When using ACCE and CSE client level encryption, there may be situations where a sent message cannot be decrypted and viewed. This is often due to the Zoom client being unable to connect or authenticate with the CMK Hybrid server or if the customer's key is unavailable. A user has to make sure that they successfully log in to both Zoom and their organization's CMK Hybrid key connector server.

What to expect when disabling ACCE and CSE

User

Messages sent prior to disabling ACCE and CSE client level encryption will remain unchanged and continue to be encrypted.
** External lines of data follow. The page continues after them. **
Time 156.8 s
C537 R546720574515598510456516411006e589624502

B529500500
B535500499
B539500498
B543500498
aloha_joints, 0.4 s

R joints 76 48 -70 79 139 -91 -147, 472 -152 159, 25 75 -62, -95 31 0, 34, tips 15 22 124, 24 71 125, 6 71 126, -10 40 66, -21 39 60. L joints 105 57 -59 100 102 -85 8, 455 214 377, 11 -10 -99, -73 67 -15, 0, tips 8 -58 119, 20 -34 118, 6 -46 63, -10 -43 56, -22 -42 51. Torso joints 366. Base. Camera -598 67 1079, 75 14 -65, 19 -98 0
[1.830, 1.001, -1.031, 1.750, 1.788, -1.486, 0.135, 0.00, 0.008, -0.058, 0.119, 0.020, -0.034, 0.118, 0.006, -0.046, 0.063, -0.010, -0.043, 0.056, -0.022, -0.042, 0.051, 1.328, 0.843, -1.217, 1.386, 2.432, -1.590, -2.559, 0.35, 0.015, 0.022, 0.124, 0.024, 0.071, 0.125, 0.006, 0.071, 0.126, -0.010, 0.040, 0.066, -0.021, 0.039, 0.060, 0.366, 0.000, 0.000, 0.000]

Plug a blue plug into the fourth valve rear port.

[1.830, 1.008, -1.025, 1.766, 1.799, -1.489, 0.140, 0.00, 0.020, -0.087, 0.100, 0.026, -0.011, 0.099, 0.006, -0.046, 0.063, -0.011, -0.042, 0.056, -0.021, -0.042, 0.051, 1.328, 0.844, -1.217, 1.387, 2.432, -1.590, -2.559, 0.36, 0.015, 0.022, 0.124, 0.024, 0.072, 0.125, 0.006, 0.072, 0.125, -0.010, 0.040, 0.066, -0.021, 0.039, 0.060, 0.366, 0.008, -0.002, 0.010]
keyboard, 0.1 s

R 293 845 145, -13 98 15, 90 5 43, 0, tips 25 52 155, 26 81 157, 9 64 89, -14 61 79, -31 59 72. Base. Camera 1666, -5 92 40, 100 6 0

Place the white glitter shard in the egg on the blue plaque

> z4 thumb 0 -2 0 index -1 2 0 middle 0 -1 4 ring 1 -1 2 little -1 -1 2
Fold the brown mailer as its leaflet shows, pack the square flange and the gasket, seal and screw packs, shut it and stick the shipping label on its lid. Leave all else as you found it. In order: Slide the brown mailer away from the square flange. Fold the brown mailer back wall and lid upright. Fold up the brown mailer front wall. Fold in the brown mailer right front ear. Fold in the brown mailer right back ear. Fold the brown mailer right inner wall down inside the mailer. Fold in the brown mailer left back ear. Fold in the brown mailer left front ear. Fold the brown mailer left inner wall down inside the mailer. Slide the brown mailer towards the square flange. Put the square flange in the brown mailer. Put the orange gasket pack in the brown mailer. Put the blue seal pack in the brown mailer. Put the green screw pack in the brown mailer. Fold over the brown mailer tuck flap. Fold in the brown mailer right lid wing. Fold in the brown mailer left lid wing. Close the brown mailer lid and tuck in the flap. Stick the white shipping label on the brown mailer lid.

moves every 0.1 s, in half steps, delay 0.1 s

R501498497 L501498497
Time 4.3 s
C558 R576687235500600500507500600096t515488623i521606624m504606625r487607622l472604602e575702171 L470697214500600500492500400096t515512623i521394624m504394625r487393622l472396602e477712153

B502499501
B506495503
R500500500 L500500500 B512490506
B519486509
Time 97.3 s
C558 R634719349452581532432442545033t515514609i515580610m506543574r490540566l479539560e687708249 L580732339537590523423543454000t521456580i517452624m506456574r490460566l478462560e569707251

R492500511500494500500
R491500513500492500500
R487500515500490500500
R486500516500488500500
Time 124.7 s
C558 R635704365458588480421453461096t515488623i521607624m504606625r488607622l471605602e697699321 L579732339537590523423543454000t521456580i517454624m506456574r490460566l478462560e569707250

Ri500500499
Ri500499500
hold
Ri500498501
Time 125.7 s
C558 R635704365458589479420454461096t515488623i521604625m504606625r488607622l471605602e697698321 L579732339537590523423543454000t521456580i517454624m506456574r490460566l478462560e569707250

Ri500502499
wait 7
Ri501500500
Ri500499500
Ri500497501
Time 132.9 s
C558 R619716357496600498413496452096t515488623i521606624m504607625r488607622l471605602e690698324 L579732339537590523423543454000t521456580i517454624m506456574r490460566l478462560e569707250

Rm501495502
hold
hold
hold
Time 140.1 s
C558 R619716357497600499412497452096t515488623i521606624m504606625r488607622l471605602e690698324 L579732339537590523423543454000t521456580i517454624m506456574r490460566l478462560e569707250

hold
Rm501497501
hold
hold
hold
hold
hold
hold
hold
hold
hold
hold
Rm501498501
Messages in both existing and newly created chats and channels will be encrypted using standard encryption, as described in the section above.

This change will be mostly transparent to users, allowing them to view previous messages as they did before. However, once client level encryption is disabled, certain feature limitations, as outlined in the limitations section above, will be removed.

Note: If users disable their on-premises hybrid CMK infrastructure, messages encrypted with those keys will no longer be accessible.

Admin

Admins can disable ACCE and CSE client level encryption on their account, allowing users to instantly benefit from additional team chat functionality. After it is disabled, new messages sent in new and existing chats and channels are no longer encrypted using these advanced protocols and will default to using standard Zoom Team chat encryption protocols.

Why consider disabling client level encryption?

Client level encryption adds an extra layer of protection but may also limit certain features, including message archiving, data loss prevention (DLP), message editing, AI Companion capabilities, translation features, and more.